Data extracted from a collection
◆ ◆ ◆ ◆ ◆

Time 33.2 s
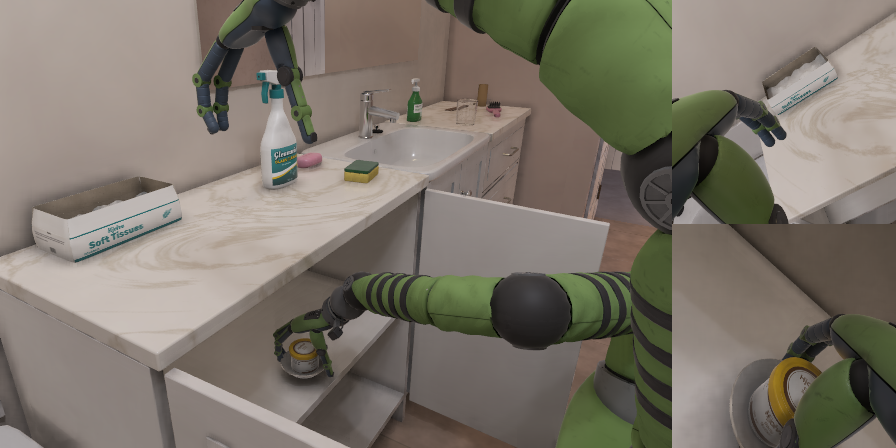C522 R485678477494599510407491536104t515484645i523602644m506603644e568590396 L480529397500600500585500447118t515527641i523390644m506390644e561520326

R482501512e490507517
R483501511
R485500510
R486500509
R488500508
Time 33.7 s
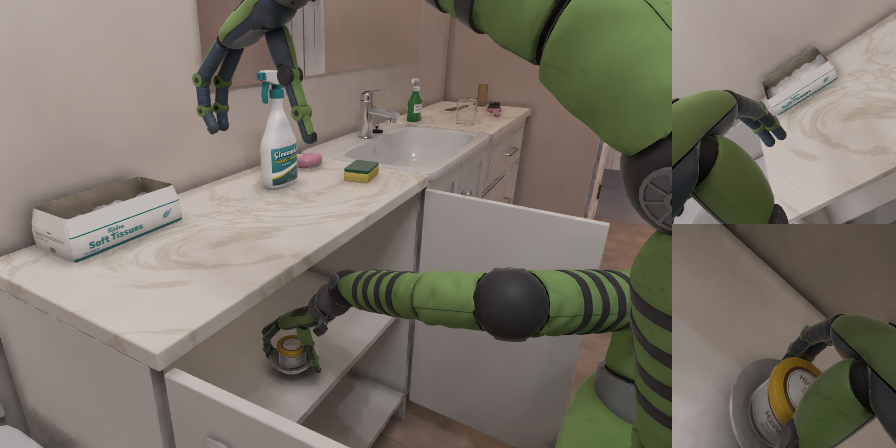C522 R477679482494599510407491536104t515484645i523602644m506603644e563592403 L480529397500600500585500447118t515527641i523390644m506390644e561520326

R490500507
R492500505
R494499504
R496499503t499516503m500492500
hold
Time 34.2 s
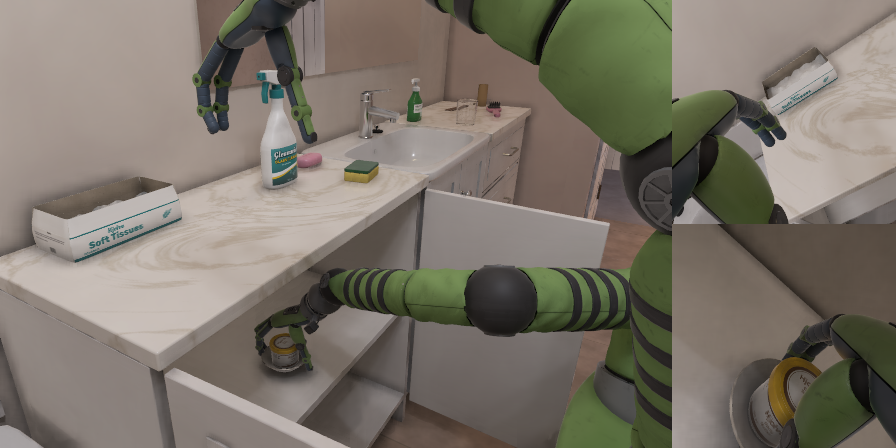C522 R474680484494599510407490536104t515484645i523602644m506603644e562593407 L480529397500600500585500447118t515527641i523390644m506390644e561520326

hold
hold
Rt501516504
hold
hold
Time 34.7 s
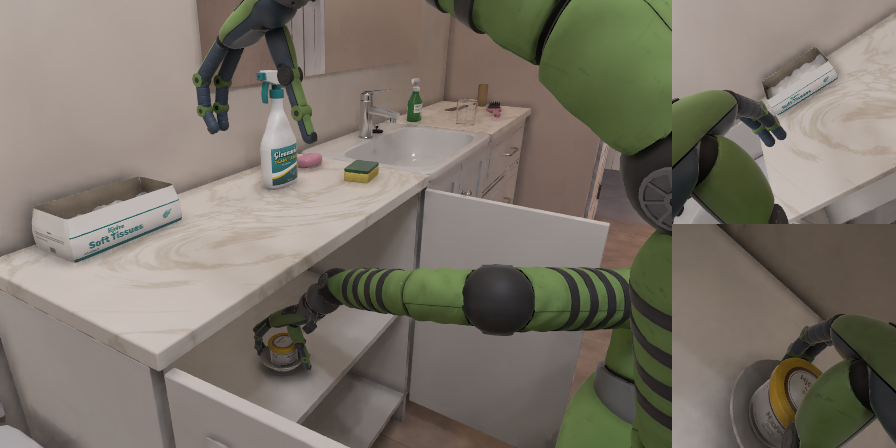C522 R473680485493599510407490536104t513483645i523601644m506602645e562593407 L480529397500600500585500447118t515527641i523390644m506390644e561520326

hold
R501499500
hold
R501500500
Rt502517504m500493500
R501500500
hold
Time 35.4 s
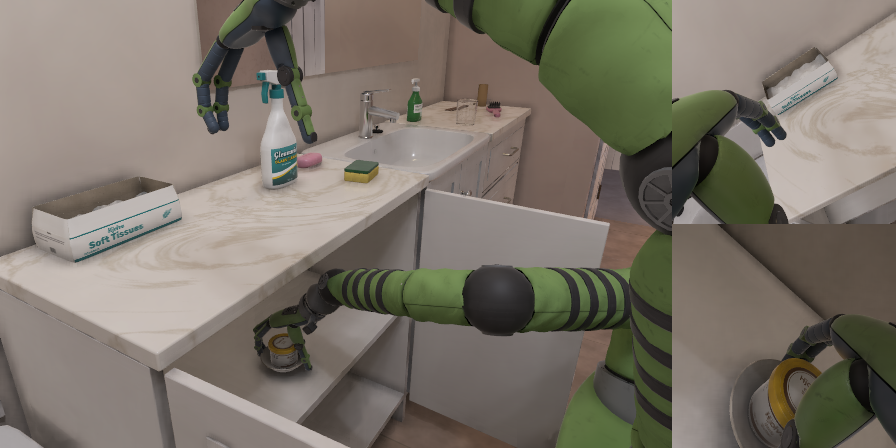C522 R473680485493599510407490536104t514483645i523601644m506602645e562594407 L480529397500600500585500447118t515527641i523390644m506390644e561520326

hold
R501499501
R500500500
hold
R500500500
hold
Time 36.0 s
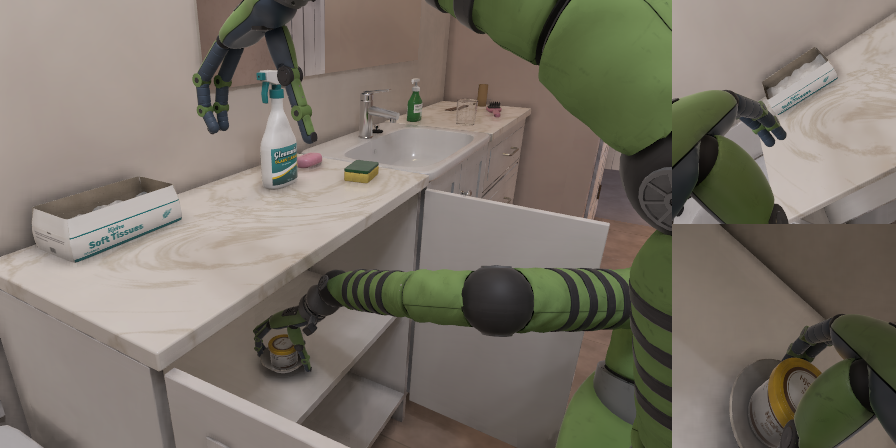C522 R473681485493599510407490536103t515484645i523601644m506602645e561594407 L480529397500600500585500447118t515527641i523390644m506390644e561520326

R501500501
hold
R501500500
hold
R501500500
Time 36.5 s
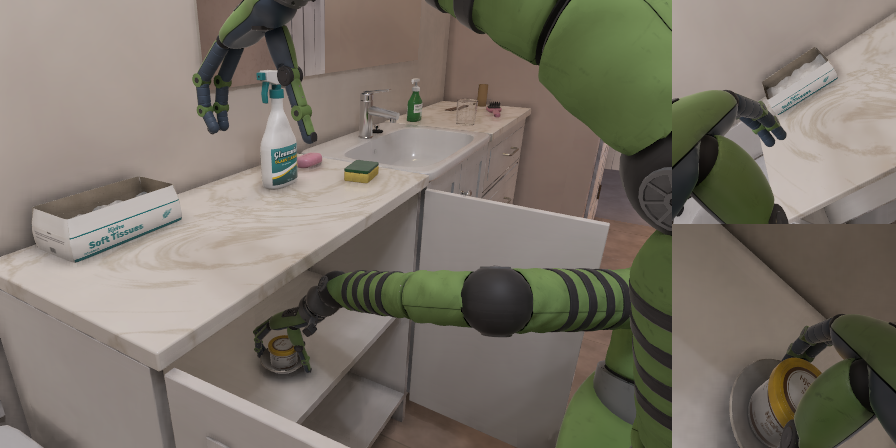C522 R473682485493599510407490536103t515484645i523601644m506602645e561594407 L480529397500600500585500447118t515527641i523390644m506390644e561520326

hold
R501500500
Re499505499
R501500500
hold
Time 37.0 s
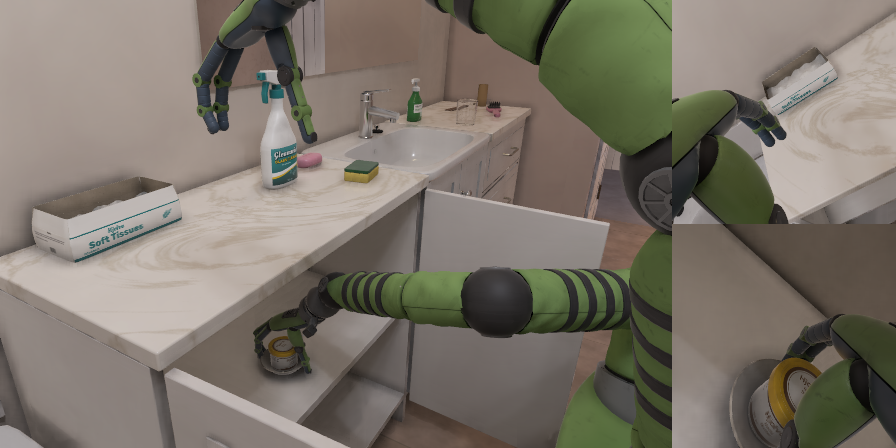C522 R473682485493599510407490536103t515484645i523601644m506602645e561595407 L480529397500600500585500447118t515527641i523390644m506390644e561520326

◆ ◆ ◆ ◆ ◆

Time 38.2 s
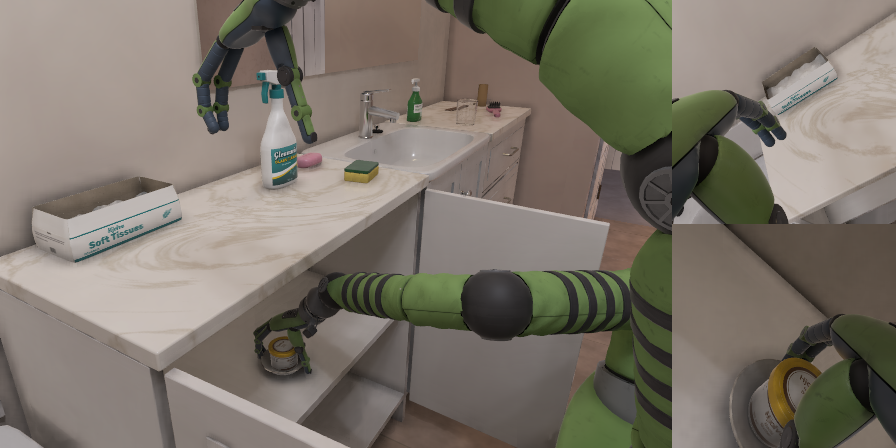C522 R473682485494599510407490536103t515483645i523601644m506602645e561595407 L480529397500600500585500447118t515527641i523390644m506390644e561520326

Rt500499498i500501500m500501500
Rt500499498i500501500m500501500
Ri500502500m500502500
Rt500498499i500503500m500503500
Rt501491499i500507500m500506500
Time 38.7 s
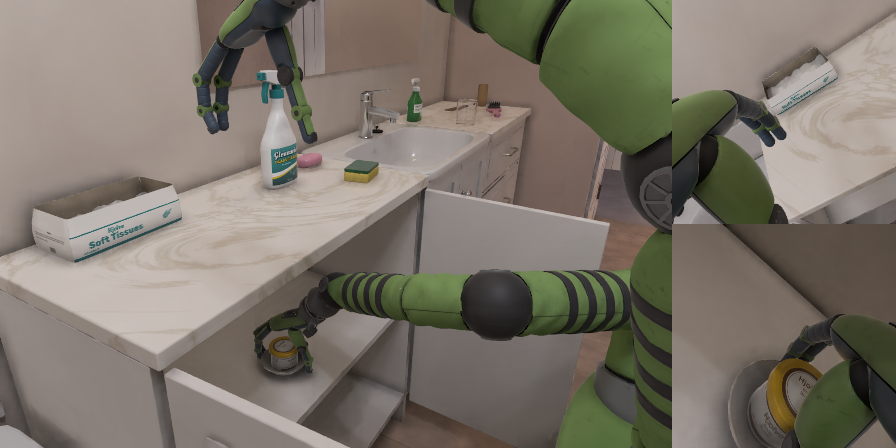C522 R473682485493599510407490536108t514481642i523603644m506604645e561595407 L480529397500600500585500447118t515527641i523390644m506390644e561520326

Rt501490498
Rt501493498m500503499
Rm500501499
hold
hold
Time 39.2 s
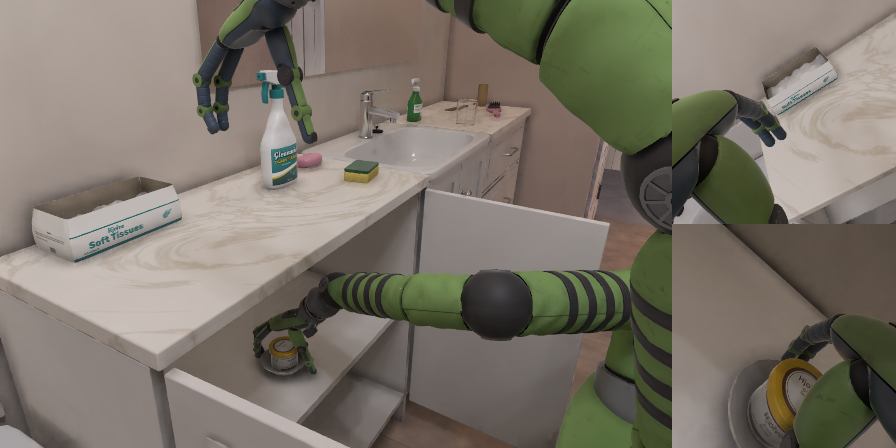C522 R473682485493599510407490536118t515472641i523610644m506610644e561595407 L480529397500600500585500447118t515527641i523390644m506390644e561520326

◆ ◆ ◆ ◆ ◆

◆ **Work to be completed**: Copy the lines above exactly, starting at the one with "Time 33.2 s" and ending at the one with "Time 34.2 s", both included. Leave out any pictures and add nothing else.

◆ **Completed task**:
Time 33.2 s
C522 R485678477494599510407491536104t515484645i523602644m506603644e568590396 L480529397500600500585500447118t515527641i523390644m506390644e561520326

R482501512e490507517
R483501511
R485500510
R486500509
R488500508
Time 33.7 s
C522 R477679482494599510407491536104t515484645i523602644m506603644e563592403 L480529397500600500585500447118t515527641i523390644m506390644e561520326

R490500507
R492500505
R494499504
R496499503t499516503m500492500
hold
Time 34.2 s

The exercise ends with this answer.